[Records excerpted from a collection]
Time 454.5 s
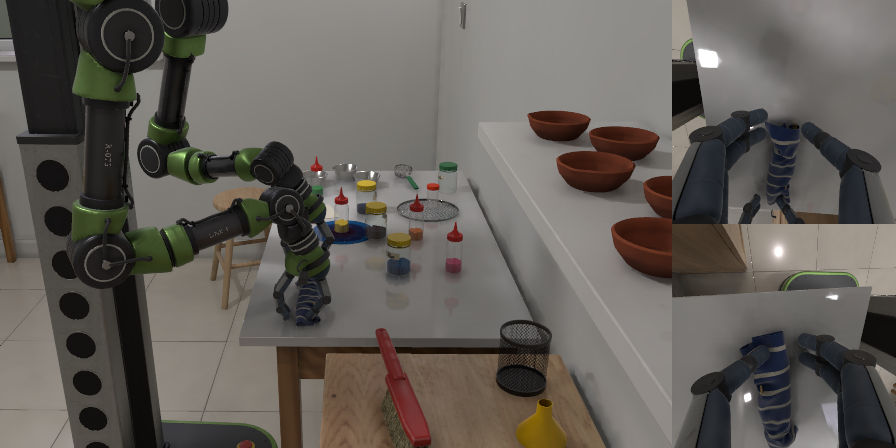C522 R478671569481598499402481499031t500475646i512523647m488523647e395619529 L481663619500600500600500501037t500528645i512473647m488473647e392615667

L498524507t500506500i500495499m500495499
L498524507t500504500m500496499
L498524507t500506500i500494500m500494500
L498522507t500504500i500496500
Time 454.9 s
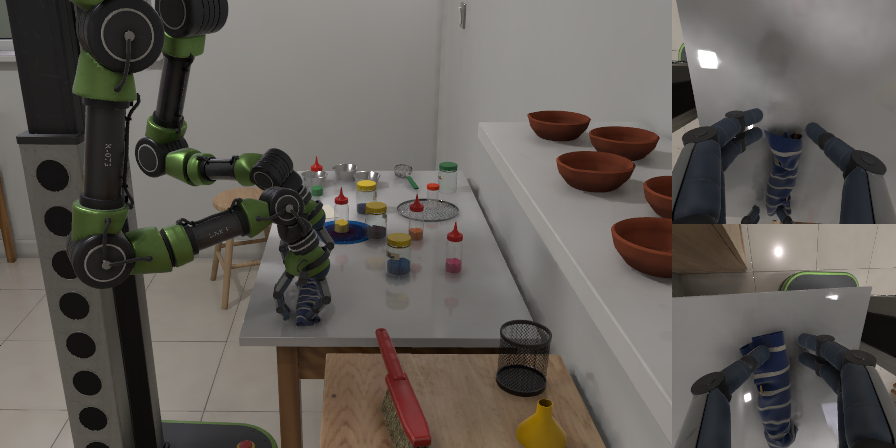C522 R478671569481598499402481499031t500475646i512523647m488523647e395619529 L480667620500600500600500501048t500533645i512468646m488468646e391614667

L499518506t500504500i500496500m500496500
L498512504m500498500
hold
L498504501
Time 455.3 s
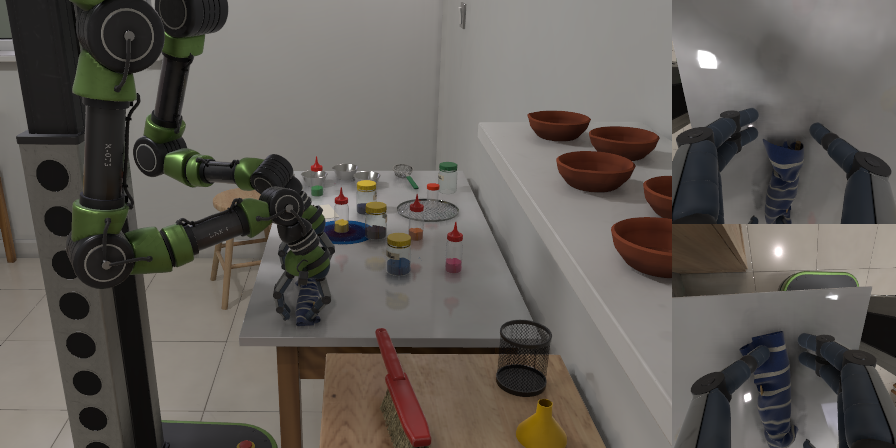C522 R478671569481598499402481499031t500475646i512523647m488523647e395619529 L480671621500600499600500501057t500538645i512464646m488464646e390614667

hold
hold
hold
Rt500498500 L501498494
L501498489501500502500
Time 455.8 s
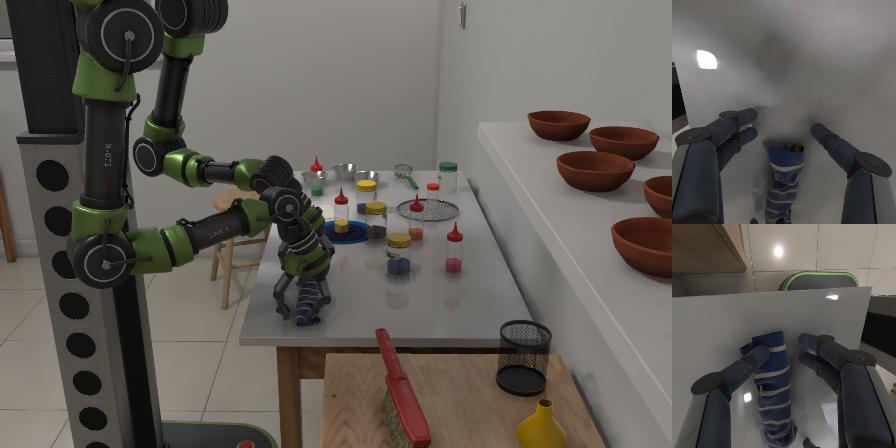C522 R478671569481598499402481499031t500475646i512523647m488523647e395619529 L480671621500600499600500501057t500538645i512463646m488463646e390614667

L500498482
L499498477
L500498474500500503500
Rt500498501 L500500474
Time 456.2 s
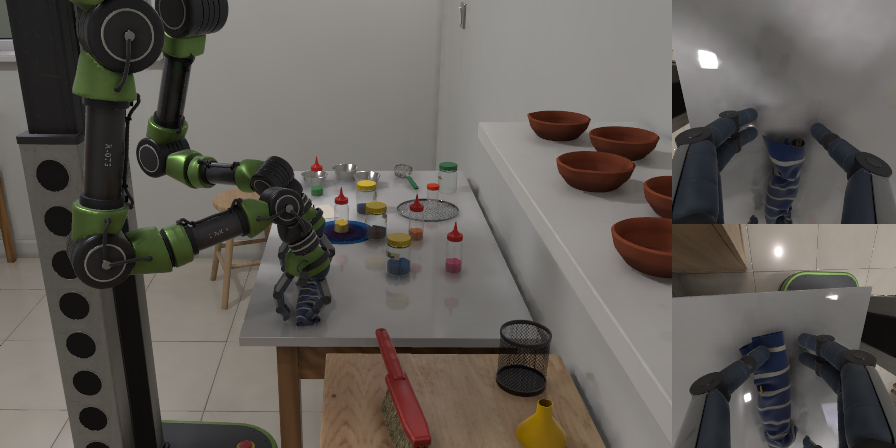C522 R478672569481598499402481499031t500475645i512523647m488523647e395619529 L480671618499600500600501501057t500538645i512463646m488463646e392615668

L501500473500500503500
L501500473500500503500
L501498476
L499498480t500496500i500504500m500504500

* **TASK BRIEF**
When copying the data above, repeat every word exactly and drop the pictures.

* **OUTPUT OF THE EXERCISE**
Time 454.5 s
C522 R478671569481598499402481499031t500475646i512523647m488523647e395619529 L481663619500600500600500501037t500528645i512473647m488473647e392615667

L498524507t500506500i500495499m500495499
L498524507t500504500m500496499
L498524507t500506500i500494500m500494500
L498522507t500504500i500496500
Time 454.9 s
C522 R478671569481598499402481499031t500475646i512523647m488523647e395619529 L480667620500600500600500501048t500533645i512468646m488468646e391614667

L499518506t500504500i500496500m500496500
L498512504m500498500
hold
L498504501
Time 455.3 s
C522 R478671569481598499402481499031t500475646i512523647m488523647e395619529 L480671621500600499600500501057t500538645i512464646m488464646e390614667

hold
hold
hold
Rt500498500 L501498494
L501498489501500502500
Time 455.8 s
C522 R478671569481598499402481499031t500475646i512523647m488523647e395619529 L480671621500600499600500501057t500538645i512463646m488463646e390614667

L500498482
L499498477
L500498474500500503500
Rt500498501 L500500474
Time 456.2 s
C522 R478672569481598499402481499031t500475645i512523647m488523647e395619529 L480671618499600500600501501057t500538645i512463646m488463646e392615668

L501500473500500503500
L501500473500500503500
L501498476
L499498480t500496500i500504500m500504500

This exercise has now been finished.